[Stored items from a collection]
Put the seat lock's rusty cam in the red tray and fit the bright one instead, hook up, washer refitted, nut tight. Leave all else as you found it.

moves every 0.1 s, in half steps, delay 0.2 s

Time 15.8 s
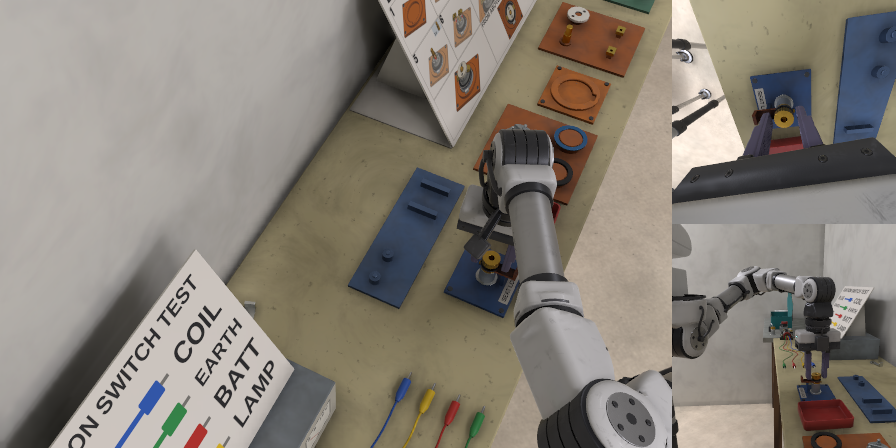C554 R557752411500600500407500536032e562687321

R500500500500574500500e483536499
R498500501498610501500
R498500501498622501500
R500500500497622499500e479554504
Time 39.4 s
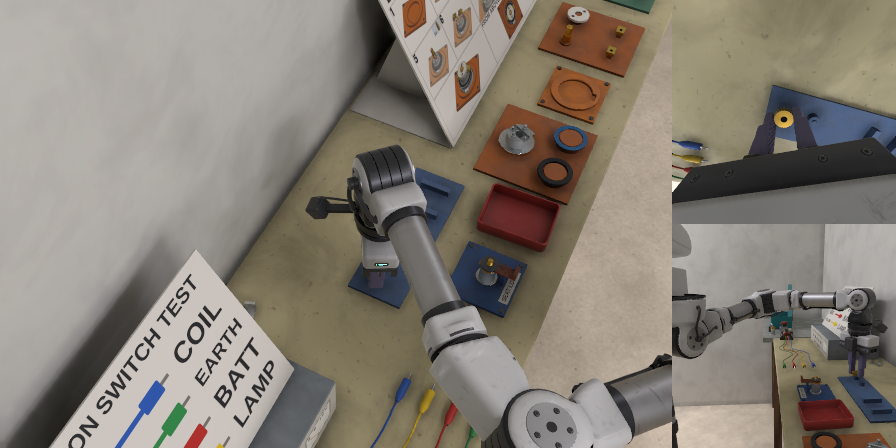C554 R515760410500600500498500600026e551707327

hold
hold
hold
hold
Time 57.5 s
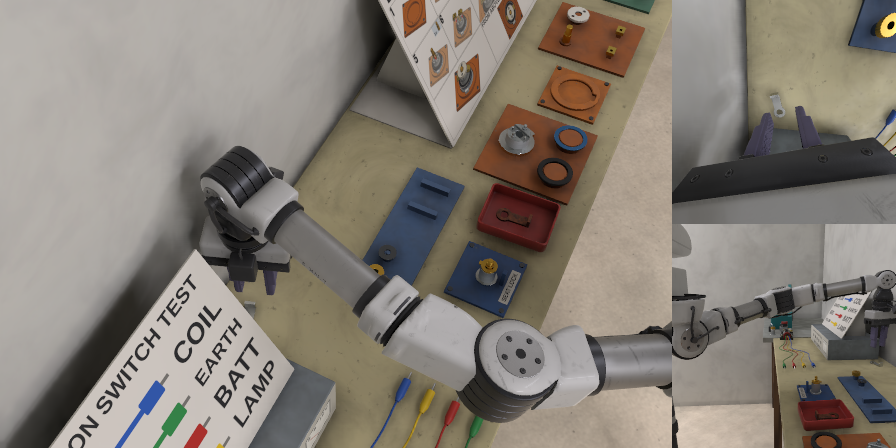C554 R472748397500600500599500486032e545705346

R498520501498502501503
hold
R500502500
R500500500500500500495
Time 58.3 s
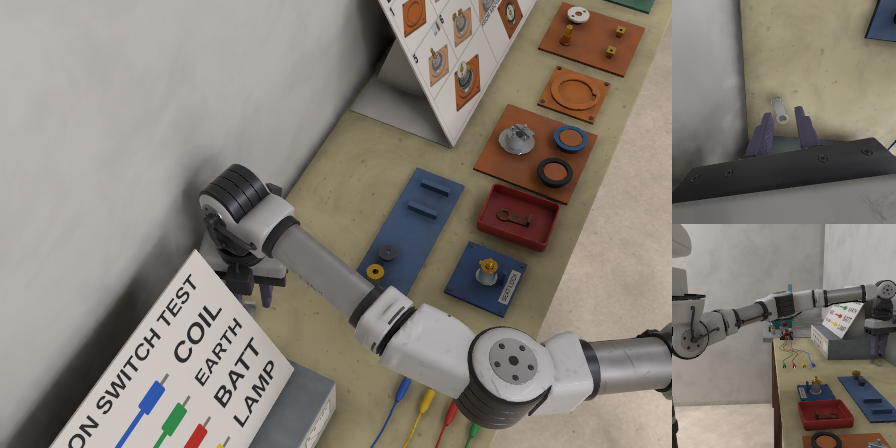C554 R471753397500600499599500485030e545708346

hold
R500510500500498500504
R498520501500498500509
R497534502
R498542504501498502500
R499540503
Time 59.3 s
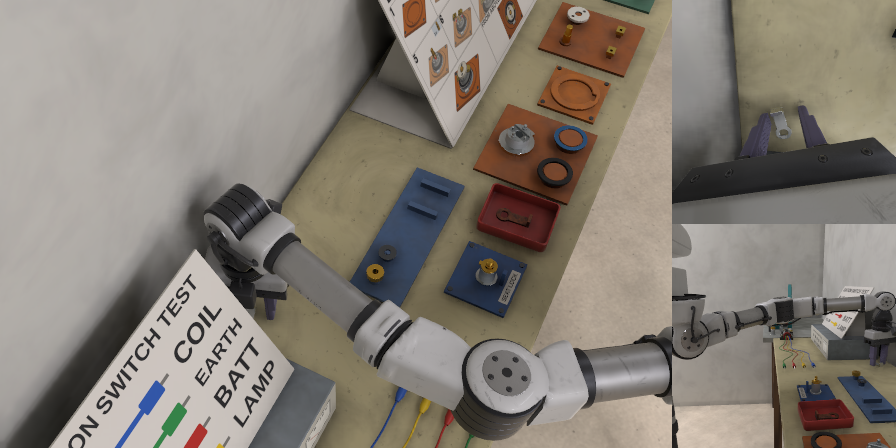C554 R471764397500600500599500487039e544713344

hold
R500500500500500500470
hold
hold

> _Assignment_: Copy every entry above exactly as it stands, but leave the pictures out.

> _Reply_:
Put the seat lock's rusty cam in the red tray and fit the bright one instead, hook up, washer refitted, nut tight. Leave all else as you found it.

moves every 0.1 s, in half steps, delay 0.2 s

Time 15.8 s
C554 R557752411500600500407500536032e562687321

R500500500500574500500e483536499
R498500501498610501500
R498500501498622501500
R500500500497622499500e479554504
Time 39.4 s
C554 R515760410500600500498500600026e551707327

hold
hold
hold
hold
Time 57.5 s
C554 R472748397500600500599500486032e545705346

R498520501498502501503
hold
R500502500
R500500500500500500495
Time 58.3 s
C554 R471753397500600499599500485030e545708346

hold
R500510500500498500504
R498520501500498500509
R497534502
R498542504501498502500
R499540503
Time 59.3 s
C554 R471764397500600500599500487039e544713344

hold
R500500500500500500470
hold
hold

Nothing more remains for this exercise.